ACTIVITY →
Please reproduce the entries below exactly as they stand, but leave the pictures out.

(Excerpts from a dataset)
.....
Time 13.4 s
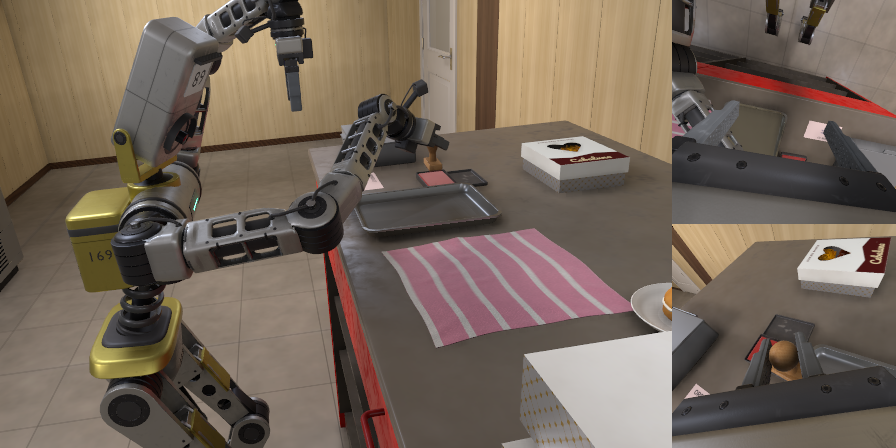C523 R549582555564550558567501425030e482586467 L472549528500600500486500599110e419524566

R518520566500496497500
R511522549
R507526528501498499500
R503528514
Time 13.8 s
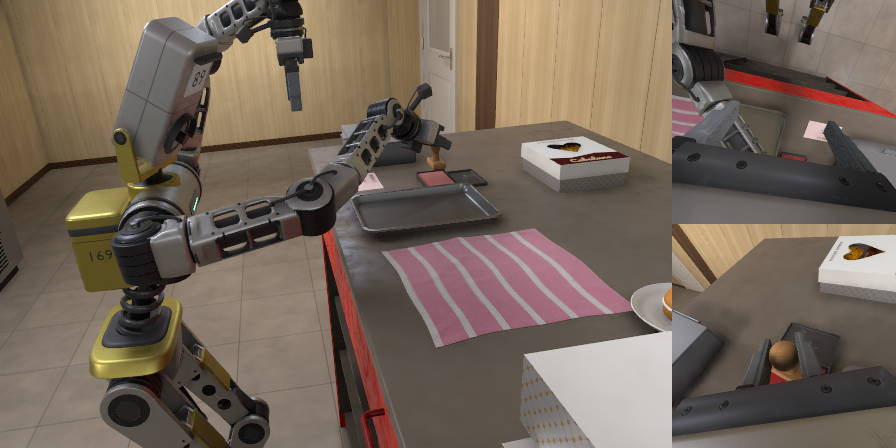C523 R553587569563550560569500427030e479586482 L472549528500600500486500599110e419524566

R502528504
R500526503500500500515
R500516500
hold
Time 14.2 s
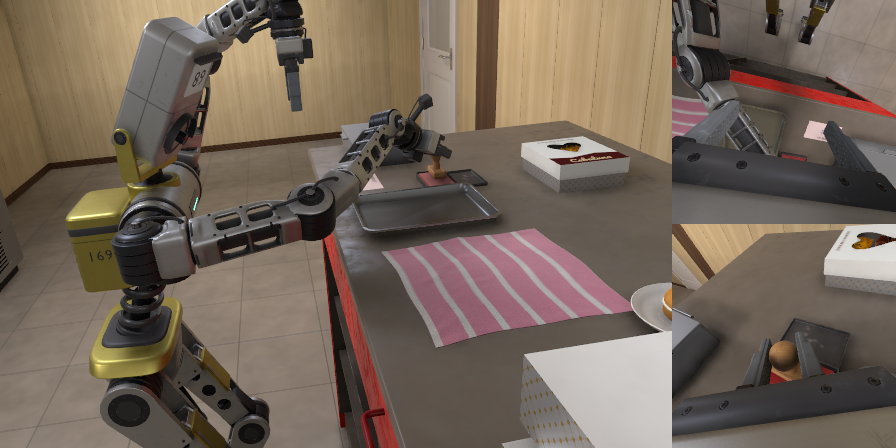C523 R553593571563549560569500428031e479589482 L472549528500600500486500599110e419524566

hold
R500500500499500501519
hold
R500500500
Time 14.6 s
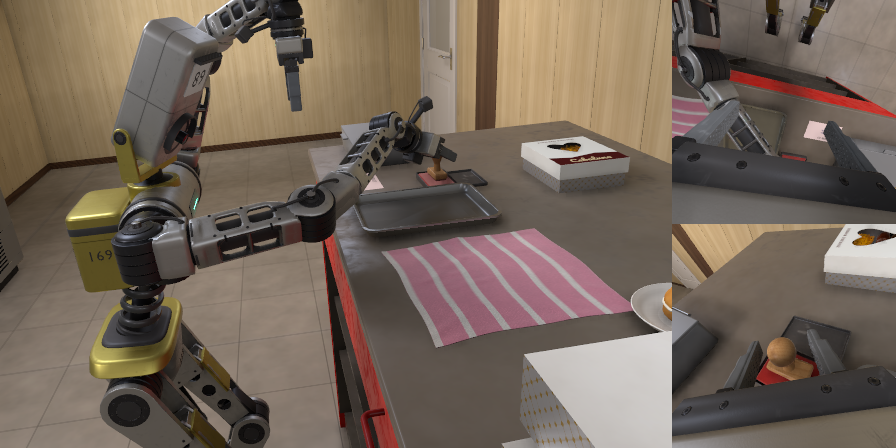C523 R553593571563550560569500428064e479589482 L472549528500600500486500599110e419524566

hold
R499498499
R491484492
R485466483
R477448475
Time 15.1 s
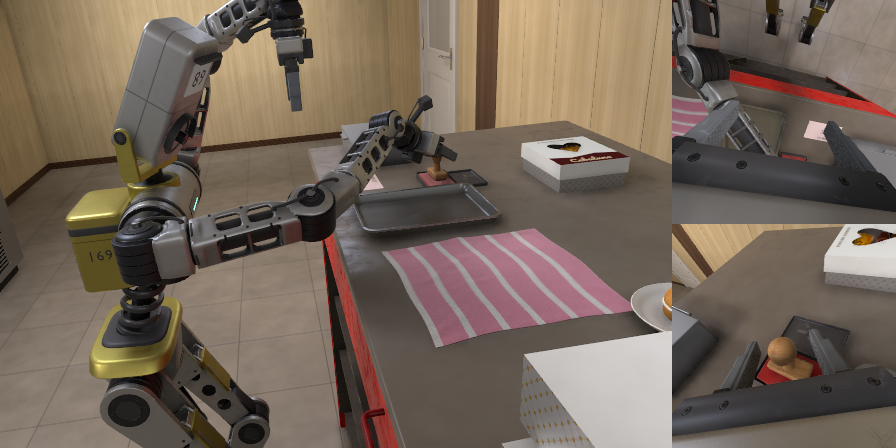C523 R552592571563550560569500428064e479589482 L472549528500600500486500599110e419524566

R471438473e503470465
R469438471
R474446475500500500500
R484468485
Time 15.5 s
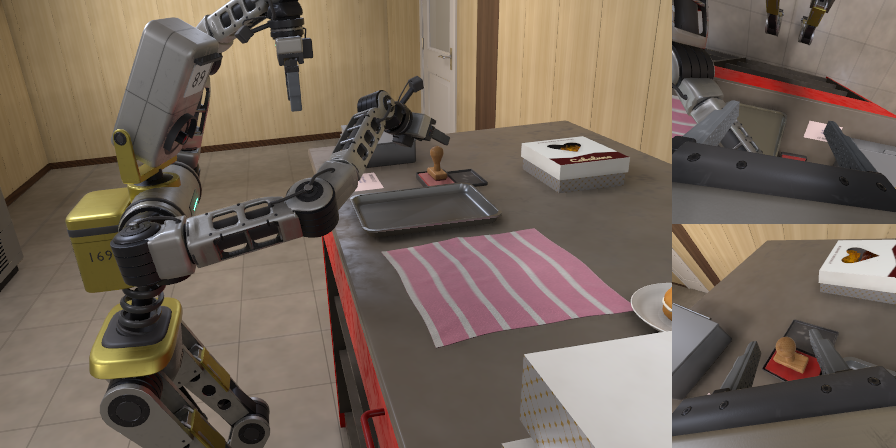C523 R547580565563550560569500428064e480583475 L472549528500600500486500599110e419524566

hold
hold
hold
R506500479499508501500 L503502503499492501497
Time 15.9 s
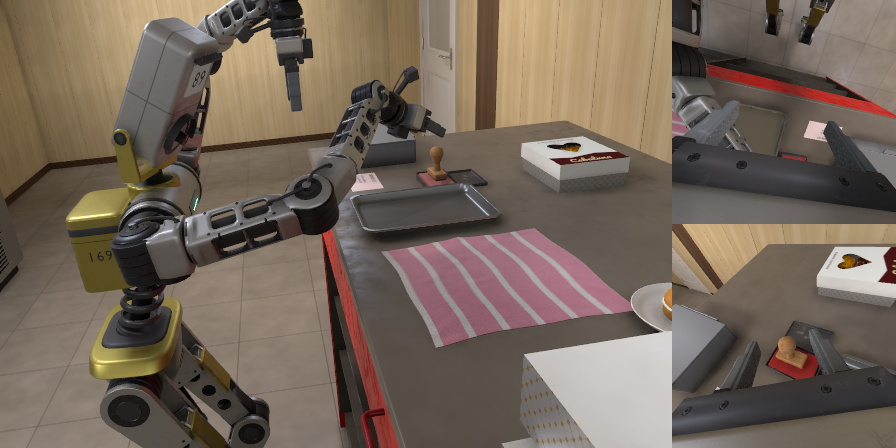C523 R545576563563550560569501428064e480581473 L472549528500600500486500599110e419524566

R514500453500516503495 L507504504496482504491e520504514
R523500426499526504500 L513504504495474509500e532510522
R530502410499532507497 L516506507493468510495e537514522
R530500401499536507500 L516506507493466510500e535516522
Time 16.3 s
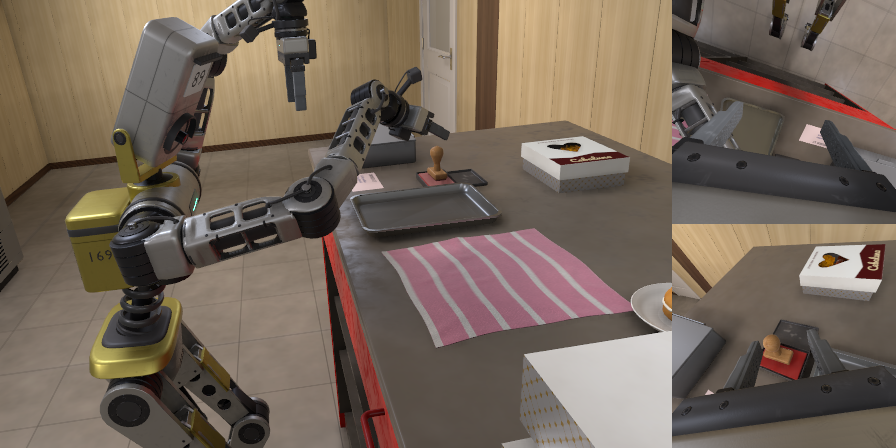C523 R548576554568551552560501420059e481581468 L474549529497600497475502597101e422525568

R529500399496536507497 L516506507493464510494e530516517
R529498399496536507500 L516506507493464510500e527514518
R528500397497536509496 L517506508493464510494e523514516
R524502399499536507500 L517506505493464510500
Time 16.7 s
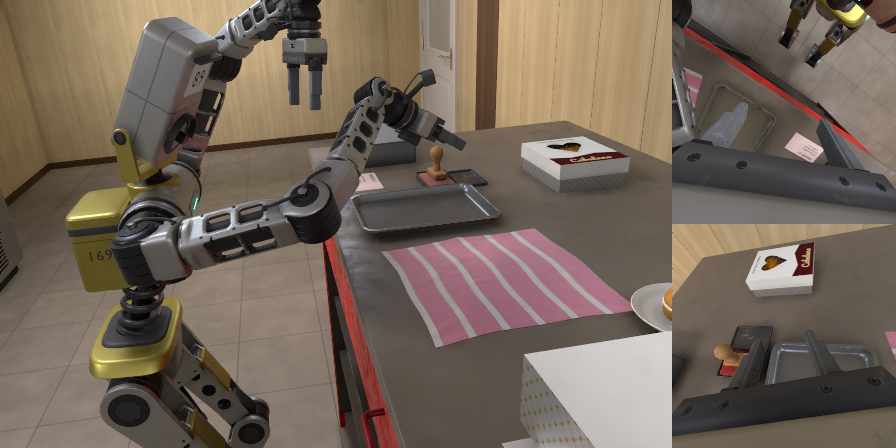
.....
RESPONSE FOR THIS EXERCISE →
Time 13.4 s
C523 R549582555564550558567501425030e482586467 L472549528500600500486500599110e419524566

R518520566500496497500
R511522549
R507526528501498499500
R503528514
Time 13.8 s
C523 R553587569563550560569500427030e479586482 L472549528500600500486500599110e419524566

R502528504
R500526503500500500515
R500516500
hold
Time 14.2 s
C523 R553593571563549560569500428031e479589482 L472549528500600500486500599110e419524566

hold
R500500500499500501519
hold
R500500500
Time 14.6 s
C523 R553593571563550560569500428064e479589482 L472549528500600500486500599110e419524566

hold
R499498499
R491484492
R485466483
R477448475
Time 15.1 s
C523 R552592571563550560569500428064e479589482 L472549528500600500486500599110e419524566

R471438473e503470465
R469438471
R474446475500500500500
R484468485
Time 15.5 s
C523 R547580565563550560569500428064e480583475 L472549528500600500486500599110e419524566

hold
hold
hold
R506500479499508501500 L503502503499492501497
Time 15.9 s
C523 R545576563563550560569501428064e480581473 L472549528500600500486500599110e419524566

R514500453500516503495 L507504504496482504491e520504514
R523500426499526504500 L513504504495474509500e532510522
R530502410499532507497 L516506507493468510495e537514522
R530500401499536507500 L516506507493466510500e535516522
Time 16.3 s
C523 R548576554568551552560501420059e481581468 L474549529497600497475502597101e422525568

R529500399496536507497 L516506507493464510494e530516517
R529498399496536507500 L516506507493464510500e527514518
R528500397497536509496 L517506508493464510494e523514516
R524502399499536507500 L517506505493464510500
Time 16.7 s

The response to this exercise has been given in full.